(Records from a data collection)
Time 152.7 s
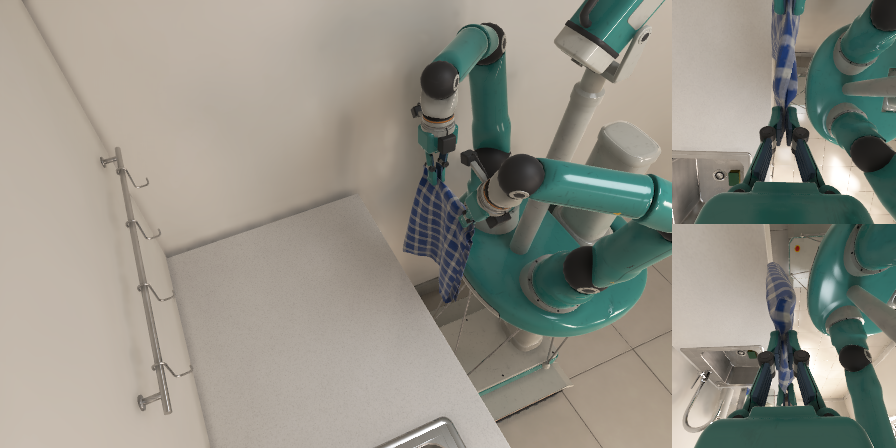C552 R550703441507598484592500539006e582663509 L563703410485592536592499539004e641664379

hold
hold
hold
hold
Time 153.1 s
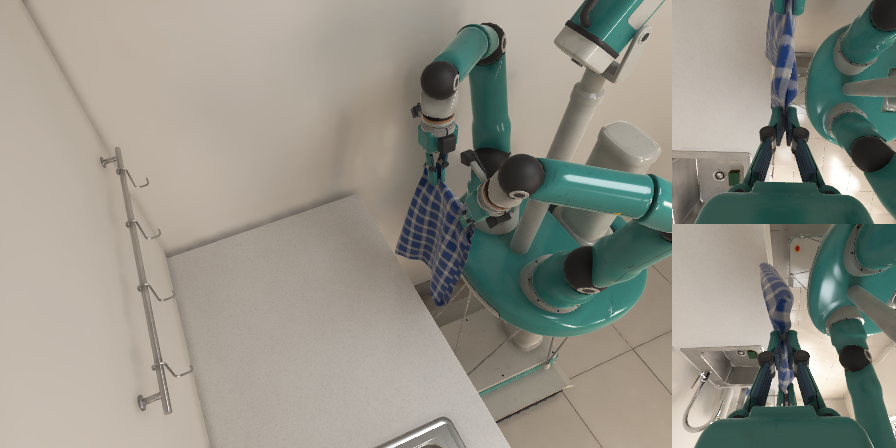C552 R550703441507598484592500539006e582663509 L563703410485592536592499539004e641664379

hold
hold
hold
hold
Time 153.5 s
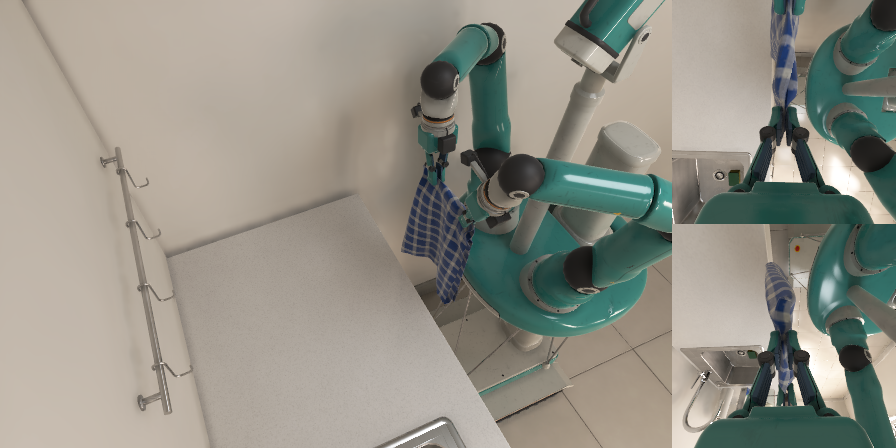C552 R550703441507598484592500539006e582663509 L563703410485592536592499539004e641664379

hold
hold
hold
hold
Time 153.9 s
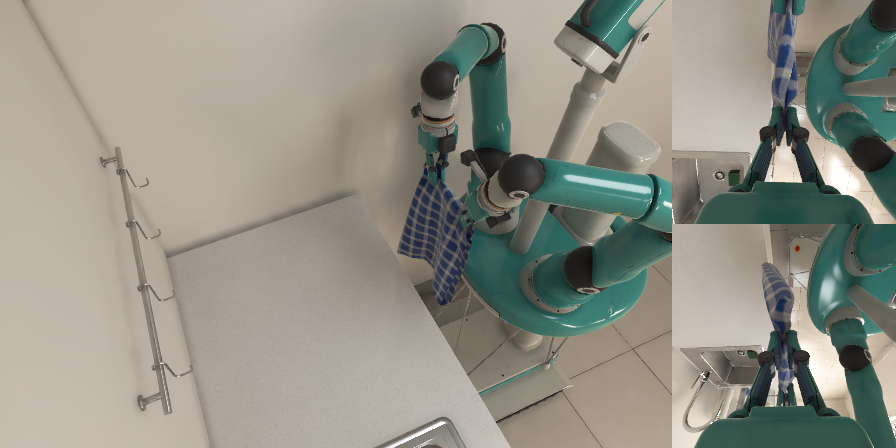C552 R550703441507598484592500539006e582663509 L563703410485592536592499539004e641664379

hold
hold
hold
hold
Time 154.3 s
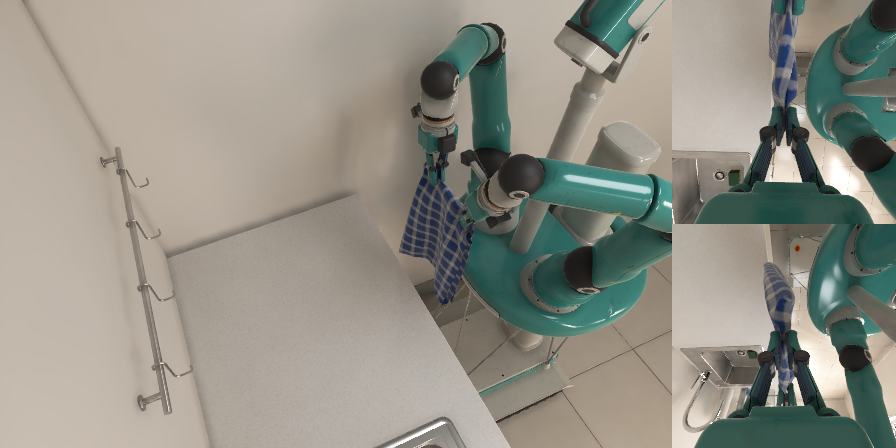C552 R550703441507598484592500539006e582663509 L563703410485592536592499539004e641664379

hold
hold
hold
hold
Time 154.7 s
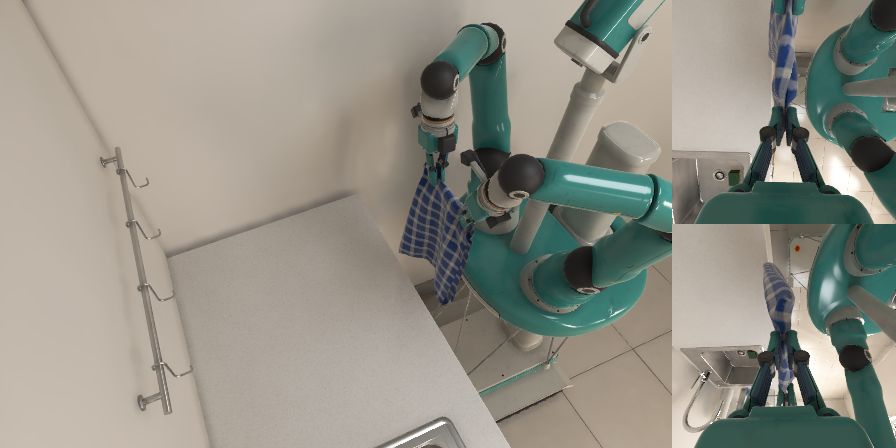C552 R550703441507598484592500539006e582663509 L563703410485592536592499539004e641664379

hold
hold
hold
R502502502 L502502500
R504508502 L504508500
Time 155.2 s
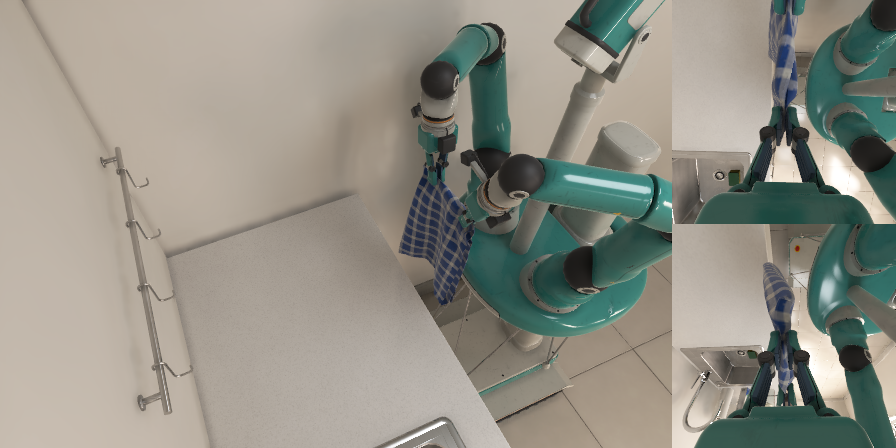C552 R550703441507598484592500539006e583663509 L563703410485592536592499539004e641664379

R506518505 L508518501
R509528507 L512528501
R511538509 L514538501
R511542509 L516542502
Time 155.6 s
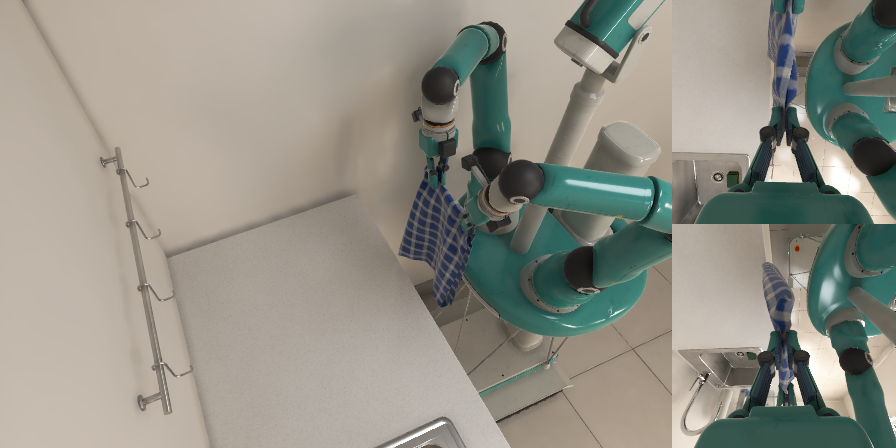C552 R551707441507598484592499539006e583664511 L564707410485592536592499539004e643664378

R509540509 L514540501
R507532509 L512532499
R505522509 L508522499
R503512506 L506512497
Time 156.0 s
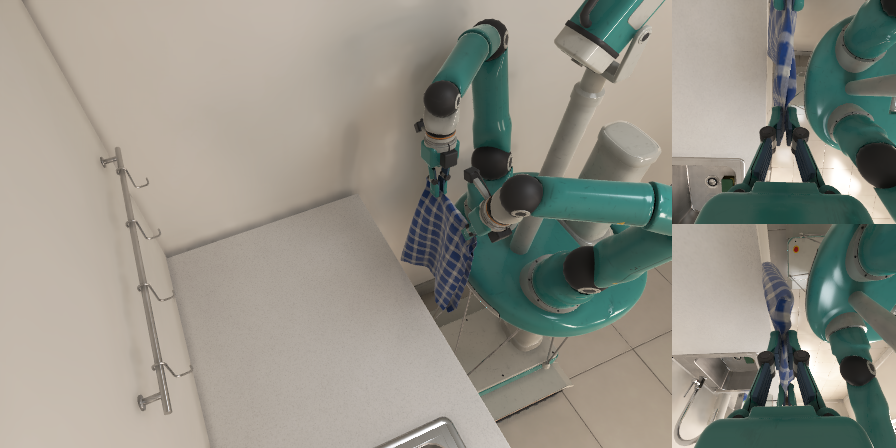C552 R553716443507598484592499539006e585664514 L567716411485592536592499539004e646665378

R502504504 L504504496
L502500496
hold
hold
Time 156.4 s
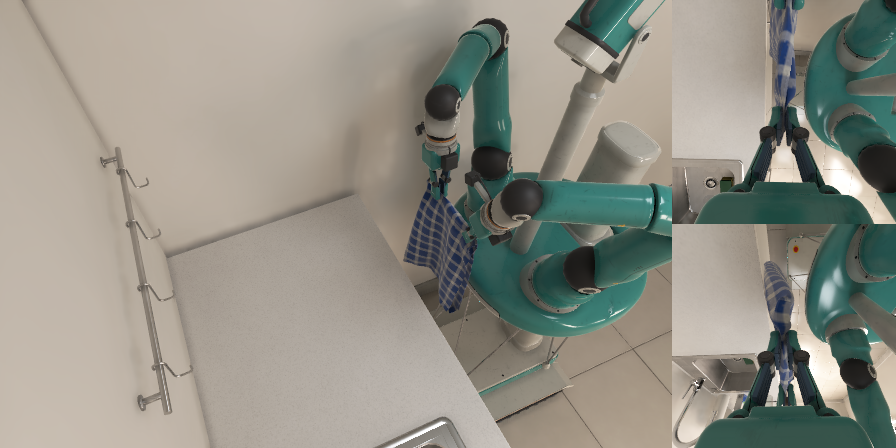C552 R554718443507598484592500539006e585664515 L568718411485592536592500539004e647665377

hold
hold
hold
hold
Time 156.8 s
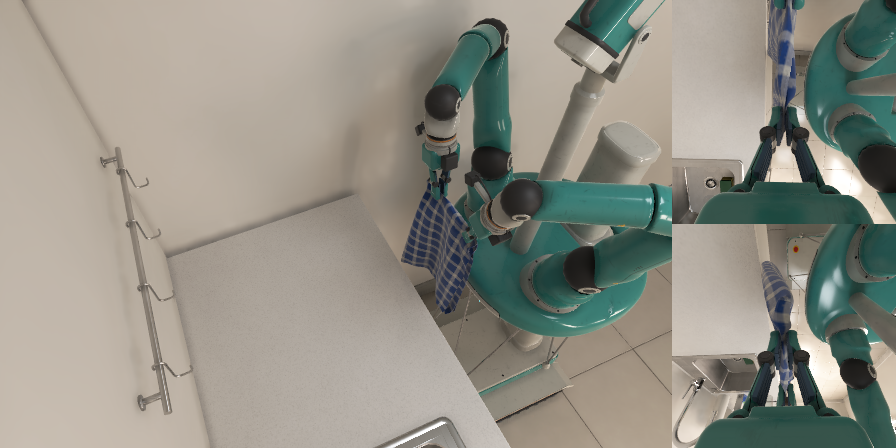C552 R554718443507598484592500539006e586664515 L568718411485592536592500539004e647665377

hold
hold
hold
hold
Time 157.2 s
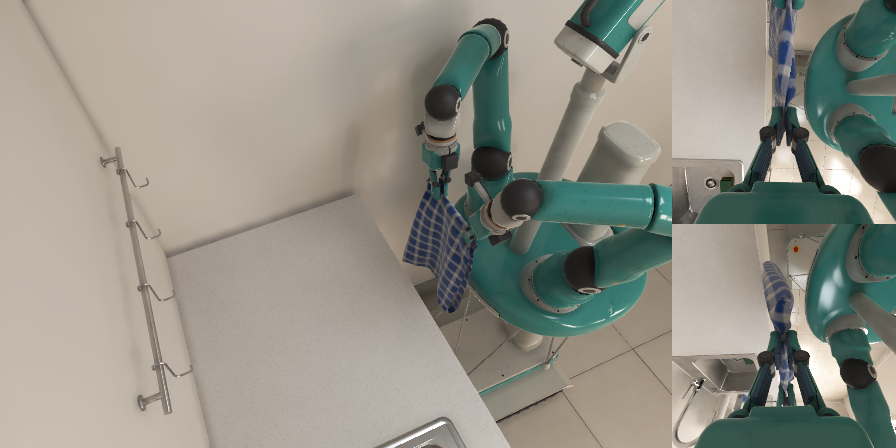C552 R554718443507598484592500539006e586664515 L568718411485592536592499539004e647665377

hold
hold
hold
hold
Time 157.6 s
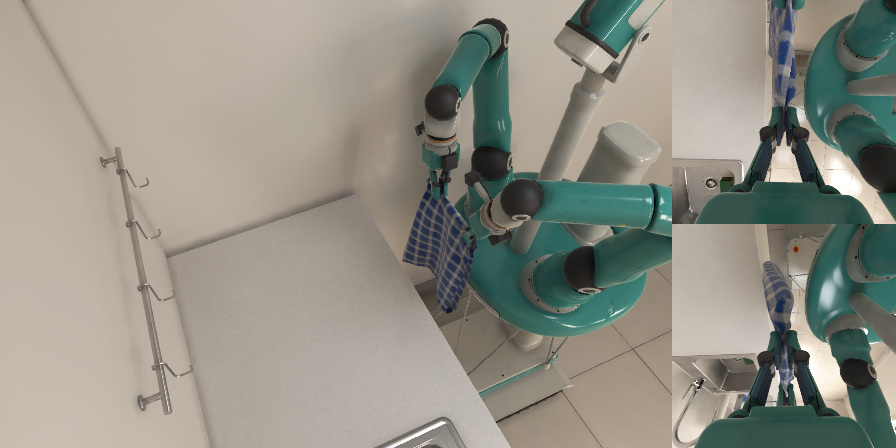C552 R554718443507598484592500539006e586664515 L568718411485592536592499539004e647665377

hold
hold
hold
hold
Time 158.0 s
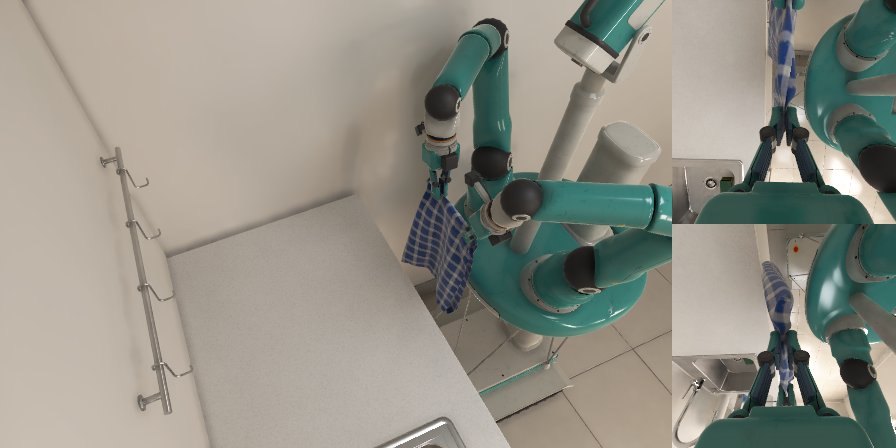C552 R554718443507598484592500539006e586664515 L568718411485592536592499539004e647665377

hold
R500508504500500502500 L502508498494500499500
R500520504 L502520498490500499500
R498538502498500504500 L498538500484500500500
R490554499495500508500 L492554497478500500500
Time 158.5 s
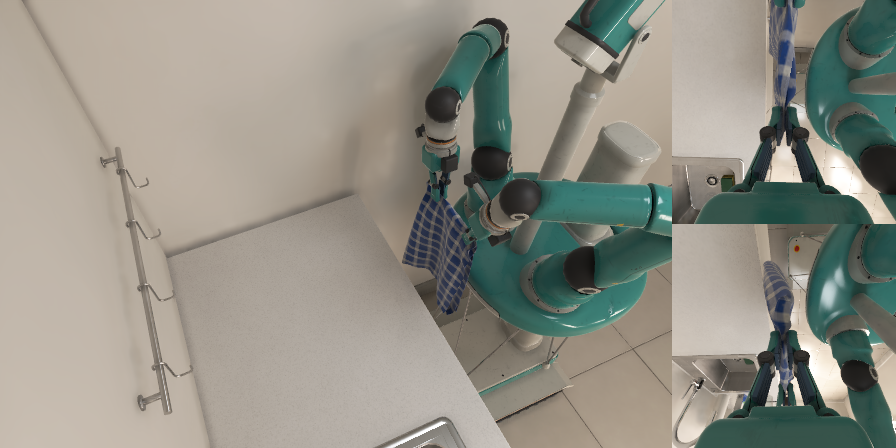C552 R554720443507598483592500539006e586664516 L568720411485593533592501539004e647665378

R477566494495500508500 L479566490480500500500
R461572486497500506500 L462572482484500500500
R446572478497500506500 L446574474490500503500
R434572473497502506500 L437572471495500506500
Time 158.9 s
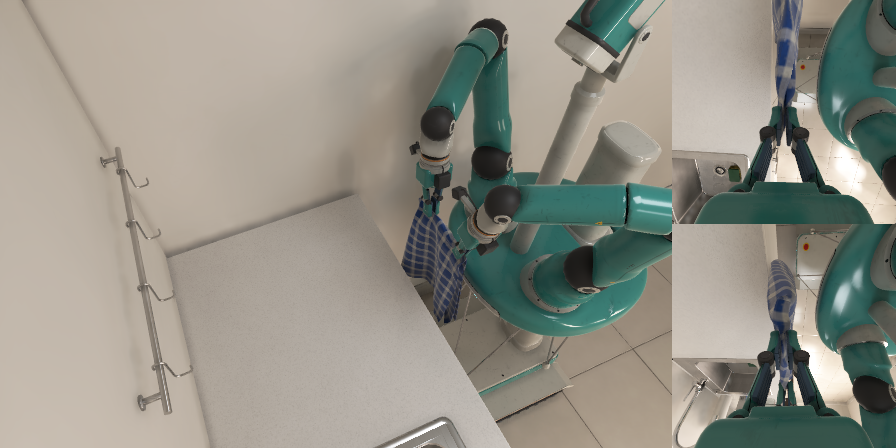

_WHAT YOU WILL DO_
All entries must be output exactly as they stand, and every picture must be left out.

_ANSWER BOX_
Time 152.7 s
C552 R550703441507598484592500539006e582663509 L563703410485592536592499539004e641664379

hold
hold
hold
hold
Time 153.1 s
C552 R550703441507598484592500539006e582663509 L563703410485592536592499539004e641664379

hold
hold
hold
hold
Time 153.5 s
C552 R550703441507598484592500539006e582663509 L563703410485592536592499539004e641664379

hold
hold
hold
hold
Time 153.9 s
C552 R550703441507598484592500539006e582663509 L563703410485592536592499539004e641664379

hold
hold
hold
hold
Time 154.3 s
C552 R550703441507598484592500539006e582663509 L563703410485592536592499539004e641664379

hold
hold
hold
hold
Time 154.7 s
C552 R550703441507598484592500539006e582663509 L563703410485592536592499539004e641664379

hold
hold
hold
R502502502 L502502500
R504508502 L504508500
Time 155.2 s
C552 R550703441507598484592500539006e583663509 L563703410485592536592499539004e641664379

R506518505 L508518501
R509528507 L512528501
R511538509 L514538501
R511542509 L516542502
Time 155.6 s
C552 R551707441507598484592499539006e583664511 L564707410485592536592499539004e643664378

R509540509 L514540501
R507532509 L512532499
R505522509 L508522499
R503512506 L506512497
Time 156.0 s
C552 R553716443507598484592499539006e585664514 L567716411485592536592499539004e646665378

R502504504 L504504496
L502500496
hold
hold
Time 156.4 s
C552 R554718443507598484592500539006e585664515 L568718411485592536592500539004e647665377

hold
hold
hold
hold
Time 156.8 s
C552 R554718443507598484592500539006e586664515 L568718411485592536592500539004e647665377

hold
hold
hold
hold
Time 157.2 s
C552 R554718443507598484592500539006e586664515 L568718411485592536592499539004e647665377

hold
hold
hold
hold
Time 157.6 s
C552 R554718443507598484592500539006e586664515 L568718411485592536592499539004e647665377

hold
hold
hold
hold
Time 158.0 s
C552 R554718443507598484592500539006e586664515 L568718411485592536592499539004e647665377

hold
R500508504500500502500 L502508498494500499500
R500520504 L502520498490500499500
R498538502498500504500 L498538500484500500500
R490554499495500508500 L492554497478500500500
Time 158.5 s
C552 R554720443507598483592500539006e586664516 L568720411485593533592501539004e647665378

R477566494495500508500 L479566490480500500500
R461572486497500506500 L462572482484500500500
R446572478497500506500 L446574474490500503500
R434572473497502506500 L437572471495500506500
Time 158.9 s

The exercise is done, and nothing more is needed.